Thunderbird is free - as are any of a dozen different newsreaders, depending on preferences and OS. Many other email programs also support Usenet. There are several free Usenet servers, at least for non-binary groups like those in comp.* news.eternal-september.org is a popular one. Your ISP might also provide the service, as it used to be a standard part of any internet access package.
I don't know of any free online interfaces other than google groups, which is barely worth the price (although as always with google, it's good for searching). There are several paid-for services, mostly targeting binary groups (which used to be a popular way to spread pirated software and media, before bittorrent).
Technical groups are all text posts, and most have relatively few posts. Even if you start your newsreader once a month, it will take no more than a few seconds to download all posts in comp.arch.embedded to bring it up to date.
I use it all the time, for looking at code on different targets, comparing different options, checking complicated syntax (such as testing C++ features in the latest standards, newer than the compilers I have online), comparing the output of different compilers, sharing code with others via links, checking if the code I write gives exactly the assembly I want, amongst other things.
I guess that means when calling code, or being called from code, that is independently compiled. When it is within the same compiled code, you don't have to follow the standard ABI at all - you (meaning "the compiler") can make your own rules regarding parameter passing, volatile / non-volatile registers, etc.
Yes, the Standard API defines what functions are allowed to presume when they are called by "unknown" code. That is what is allowed at a "Public API", being public, anyone can call it.

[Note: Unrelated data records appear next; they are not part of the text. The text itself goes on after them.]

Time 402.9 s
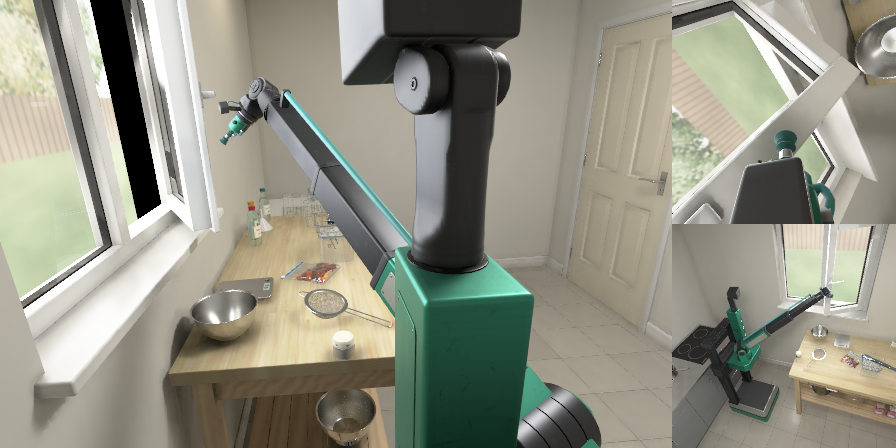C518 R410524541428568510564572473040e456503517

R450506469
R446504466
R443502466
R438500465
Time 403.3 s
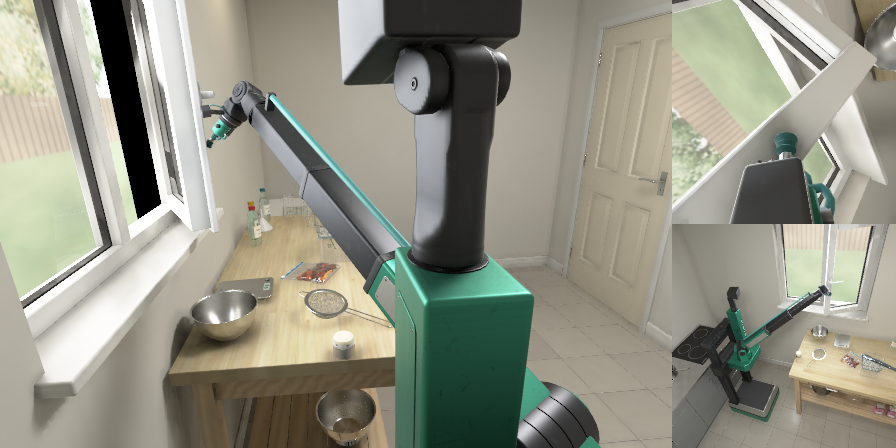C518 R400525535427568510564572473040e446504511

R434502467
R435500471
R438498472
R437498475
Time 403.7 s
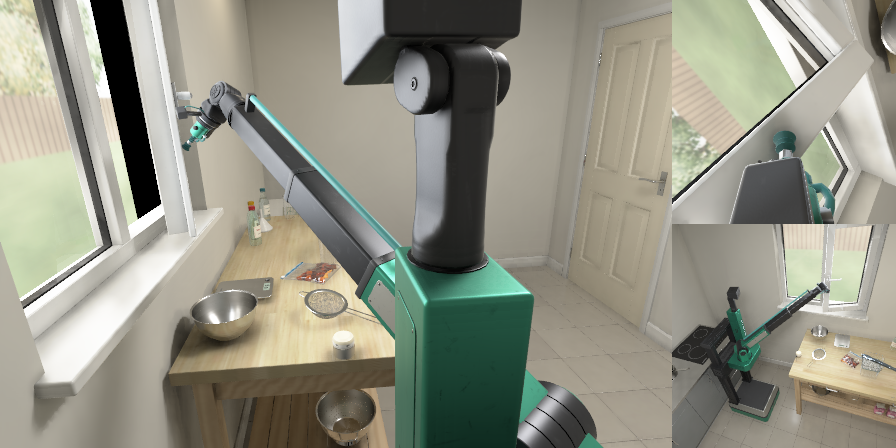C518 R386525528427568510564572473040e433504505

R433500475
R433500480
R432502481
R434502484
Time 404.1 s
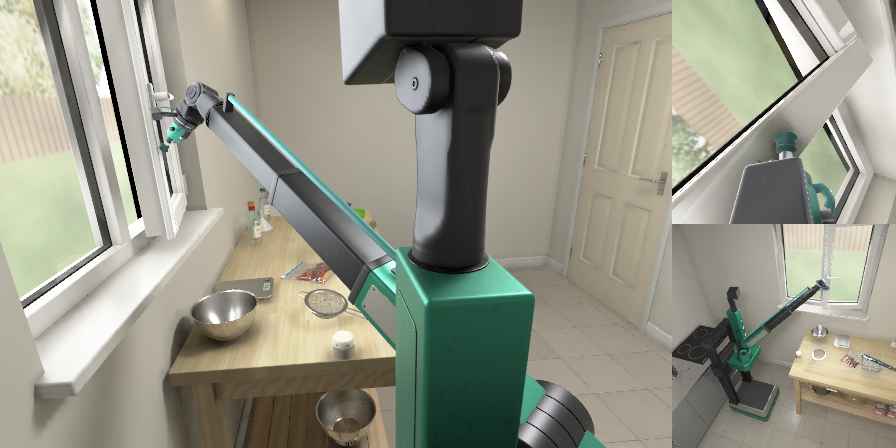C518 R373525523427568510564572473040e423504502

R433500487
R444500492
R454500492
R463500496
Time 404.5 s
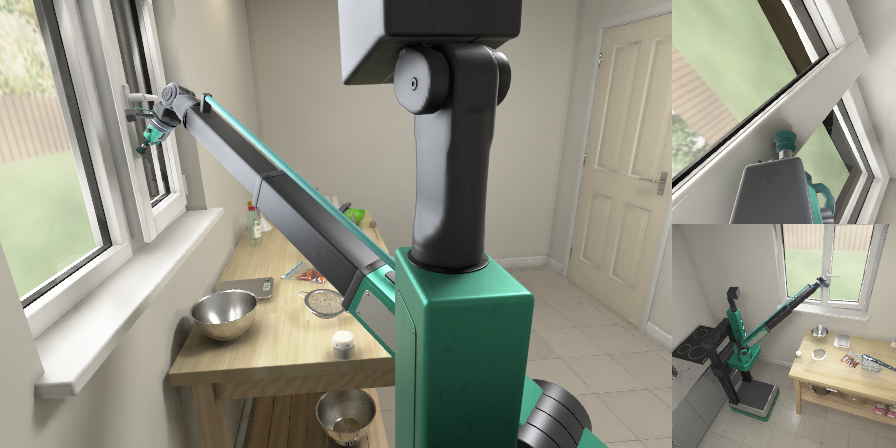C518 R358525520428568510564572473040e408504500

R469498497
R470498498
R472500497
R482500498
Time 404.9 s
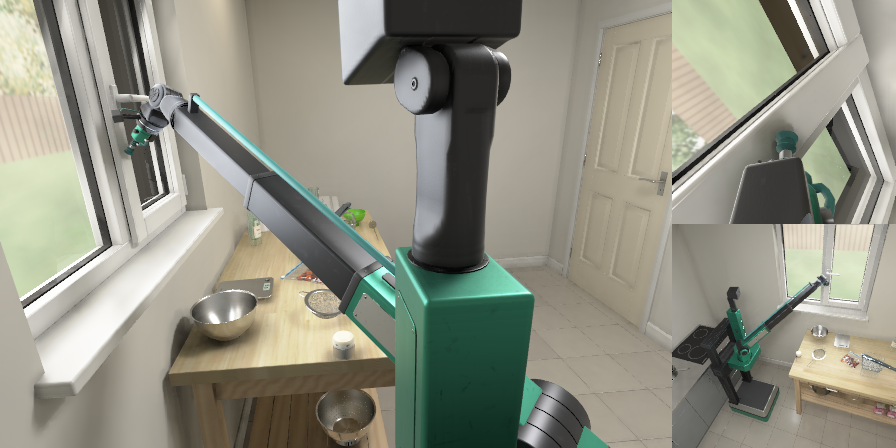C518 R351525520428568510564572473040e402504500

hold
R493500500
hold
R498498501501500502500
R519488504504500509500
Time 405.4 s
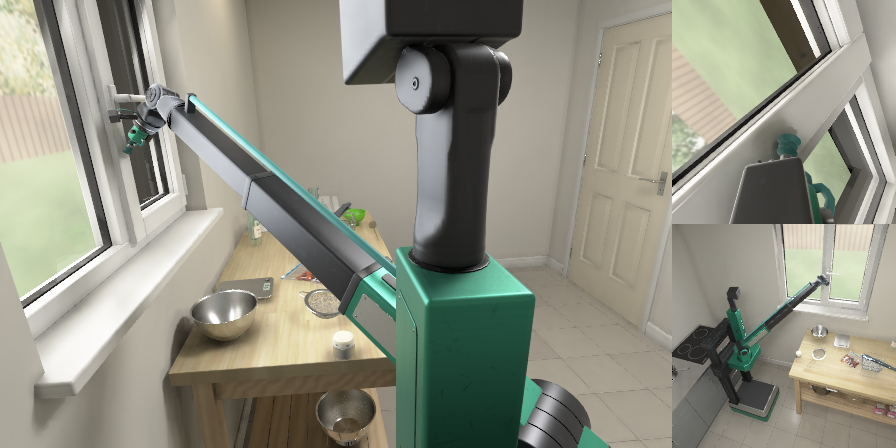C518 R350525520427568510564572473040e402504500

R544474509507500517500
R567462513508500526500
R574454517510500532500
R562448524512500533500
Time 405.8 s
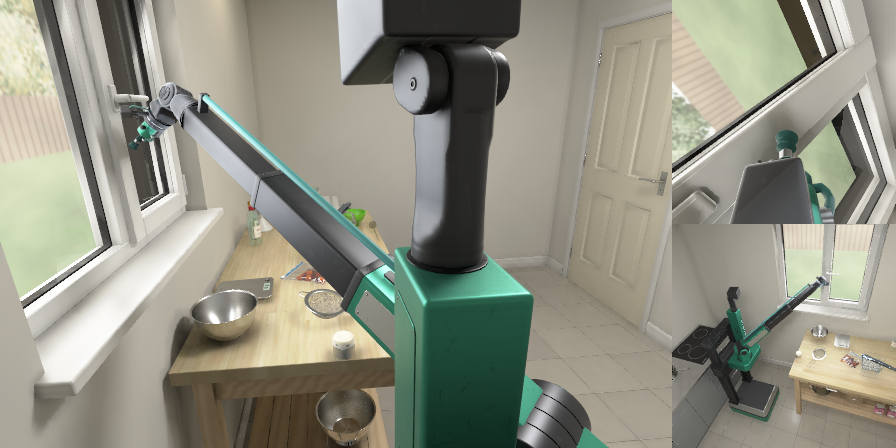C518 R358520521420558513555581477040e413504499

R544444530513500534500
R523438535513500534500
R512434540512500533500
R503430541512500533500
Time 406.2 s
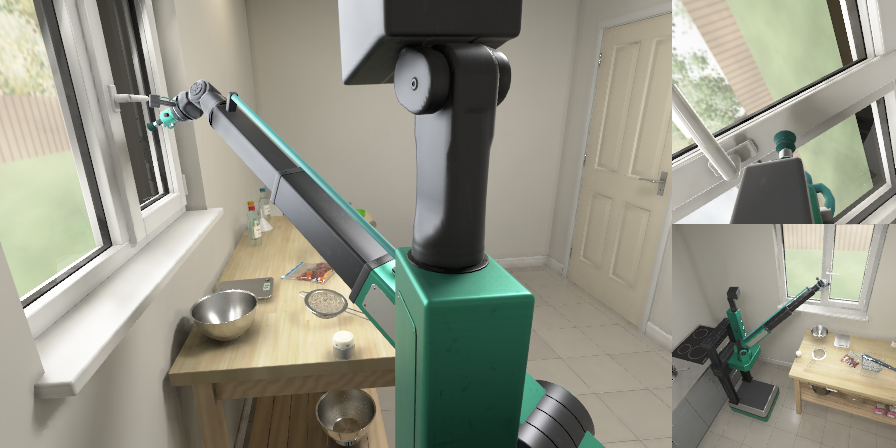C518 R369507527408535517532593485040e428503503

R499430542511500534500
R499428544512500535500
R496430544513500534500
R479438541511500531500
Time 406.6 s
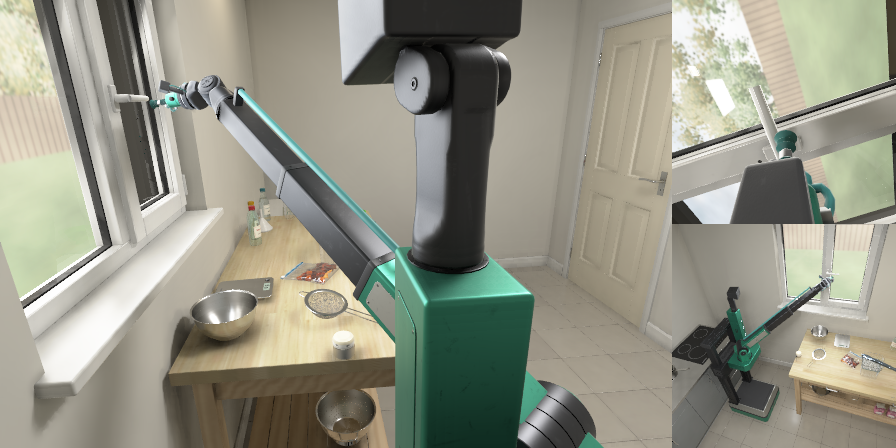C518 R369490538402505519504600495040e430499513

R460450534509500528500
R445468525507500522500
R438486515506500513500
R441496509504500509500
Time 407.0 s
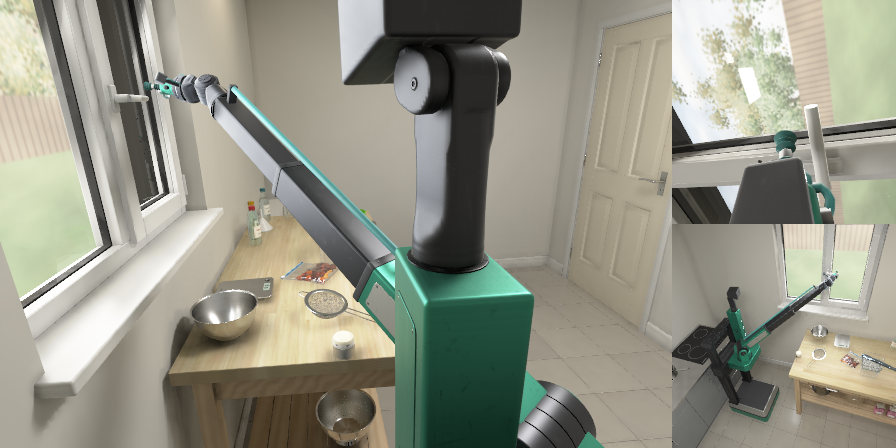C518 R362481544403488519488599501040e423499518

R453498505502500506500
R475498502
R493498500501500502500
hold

Since routines are allowed to assume they are entered with a stack pointer aligned to a multiple of 8, the caller needs to assure that (at least if their entry at a public API also had the stack pointer properly aligned).
The purpose of this is that some common instructions require their source/destination to be so aligned, and it is a bit awkward to write a subroutine that might be called with a stack pointer that isn't so aligned to make the pointer so aligned (it typically costs a register to hold the old SP), so the ABI requires the stack to be so aligned.
If a piece of code doesn't call any outside routines, then this isn't a problem, so the ABI doesn't restrict the stack pointer at those times. This is important, as it isn't uncommon to want to temporarily push a single word onto the stack for a bit, and it the stack pointer needed to be kept at an alignment of 8, that operation would need to use up extra stack memory.